Escribiendo a los corintios, el apóstol Pablo dijo: "Sabéis que cuando erais gentiles, erais llevados a los ídolos mudos" (1 Cor. 12:2). Lo mismo era cierto de los Gálatas: habían sido paganos, adoradores de ídolos, y esclavos de las más degradantes supersticiones. Recuerda que esa esclavitud es la misma que estudiamos en el capítulo precedente: la esclavitud de estar encerrados "bajo la ley". Es en esa esclavitud en la que se encuentra todo inconverso. En el segundo y tercer capítulos de Romanos leemos que "no hay diferencia, por cuanto todos pecaron". Los mismos judíos que no conocían al Señor por experiencia personal, estaban en una esclavitud tal: la esclavitud del pecado. "Todo el que comete pecado, es esclavo del pecado" (Juan 8:34). "El que practica el pecado es del diablo" (1 Juan 3:8). "Lo que los gentiles sacrifican, a los demonios lo sacrifican, y no a Dios" (1 Cor. 10:20). El que no es cristiano, es pagano: no hay término medio. Cuando el cristiano apostata, se convierte en un pagano.
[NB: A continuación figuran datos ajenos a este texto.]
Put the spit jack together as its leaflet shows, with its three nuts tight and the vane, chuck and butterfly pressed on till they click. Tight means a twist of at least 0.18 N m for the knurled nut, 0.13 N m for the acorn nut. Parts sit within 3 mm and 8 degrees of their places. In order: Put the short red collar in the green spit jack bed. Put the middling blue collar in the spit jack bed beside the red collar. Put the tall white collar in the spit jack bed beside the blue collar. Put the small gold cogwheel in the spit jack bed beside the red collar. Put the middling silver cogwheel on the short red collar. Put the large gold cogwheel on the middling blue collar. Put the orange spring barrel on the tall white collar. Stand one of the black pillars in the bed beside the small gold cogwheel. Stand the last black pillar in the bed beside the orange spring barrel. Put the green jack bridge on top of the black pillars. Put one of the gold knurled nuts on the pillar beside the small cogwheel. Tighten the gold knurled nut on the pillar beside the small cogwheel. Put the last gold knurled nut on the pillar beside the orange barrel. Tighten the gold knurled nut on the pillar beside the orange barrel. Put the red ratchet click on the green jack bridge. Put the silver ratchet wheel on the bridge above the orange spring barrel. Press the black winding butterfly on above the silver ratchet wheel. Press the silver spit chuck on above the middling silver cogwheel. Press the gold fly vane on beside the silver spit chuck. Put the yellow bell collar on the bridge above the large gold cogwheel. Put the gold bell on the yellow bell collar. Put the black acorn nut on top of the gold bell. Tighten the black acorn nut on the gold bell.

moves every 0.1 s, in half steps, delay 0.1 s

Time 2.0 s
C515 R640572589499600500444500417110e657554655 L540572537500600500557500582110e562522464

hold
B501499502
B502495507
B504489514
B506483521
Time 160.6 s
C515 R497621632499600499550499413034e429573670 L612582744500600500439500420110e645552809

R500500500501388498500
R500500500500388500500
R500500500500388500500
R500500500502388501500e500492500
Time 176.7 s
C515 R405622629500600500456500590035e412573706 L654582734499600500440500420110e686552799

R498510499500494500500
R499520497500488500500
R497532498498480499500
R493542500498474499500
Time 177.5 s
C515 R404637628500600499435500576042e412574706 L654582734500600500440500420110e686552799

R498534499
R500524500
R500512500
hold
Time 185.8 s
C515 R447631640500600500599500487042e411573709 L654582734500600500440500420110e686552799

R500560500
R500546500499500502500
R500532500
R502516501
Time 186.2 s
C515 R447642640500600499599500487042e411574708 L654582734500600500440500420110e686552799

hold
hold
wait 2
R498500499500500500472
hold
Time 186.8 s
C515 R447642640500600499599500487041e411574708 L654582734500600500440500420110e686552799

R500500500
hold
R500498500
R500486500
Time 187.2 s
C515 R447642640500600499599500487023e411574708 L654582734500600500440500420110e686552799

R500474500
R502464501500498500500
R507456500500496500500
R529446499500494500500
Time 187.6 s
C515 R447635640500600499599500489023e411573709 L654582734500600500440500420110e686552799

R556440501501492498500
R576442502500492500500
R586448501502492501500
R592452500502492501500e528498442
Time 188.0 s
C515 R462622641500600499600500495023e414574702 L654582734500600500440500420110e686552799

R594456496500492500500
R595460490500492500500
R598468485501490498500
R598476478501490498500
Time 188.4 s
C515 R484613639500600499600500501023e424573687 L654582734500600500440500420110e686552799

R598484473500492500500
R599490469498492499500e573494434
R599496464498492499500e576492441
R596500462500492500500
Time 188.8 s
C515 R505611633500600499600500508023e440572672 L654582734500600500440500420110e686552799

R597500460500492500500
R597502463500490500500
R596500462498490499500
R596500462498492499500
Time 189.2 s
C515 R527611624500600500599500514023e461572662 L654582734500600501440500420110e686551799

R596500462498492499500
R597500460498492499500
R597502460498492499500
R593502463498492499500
Nosotros mismos anduvimos una vez "siguiendo la corriente de este mundo, conforme al príncipe de la potestad del aire, el espíritu que ahora opera en los hijos de desobediencia" (Efe. 2:2). "En otro tiempo nosotros también éramos insensatos, desobedientes, extraviados, esclavos de diversas pasiones y placeres. Vivíamos en malicia y envidia. Éramos aborrecibles, aborreciéndonos unos a otros" (Tito 3:3). También nosotros, "en otro tiempo, cuando no [conocíamos] a Dios, [servíamos] a los que por naturaleza no son dioses". Cuanto más cruel es el amo, más opresiva resulta la esclavitud. ¿Qué lenguaje puede describir el horror de ser esclavos de la corrupción misma?



9. Pero ahora que conocéis a Dios, o más bien, que él os conoce, ¿cómo os volvéis de nuevo a los débiles y pobres elementos, a los que queréis de nuevo esclavizaros?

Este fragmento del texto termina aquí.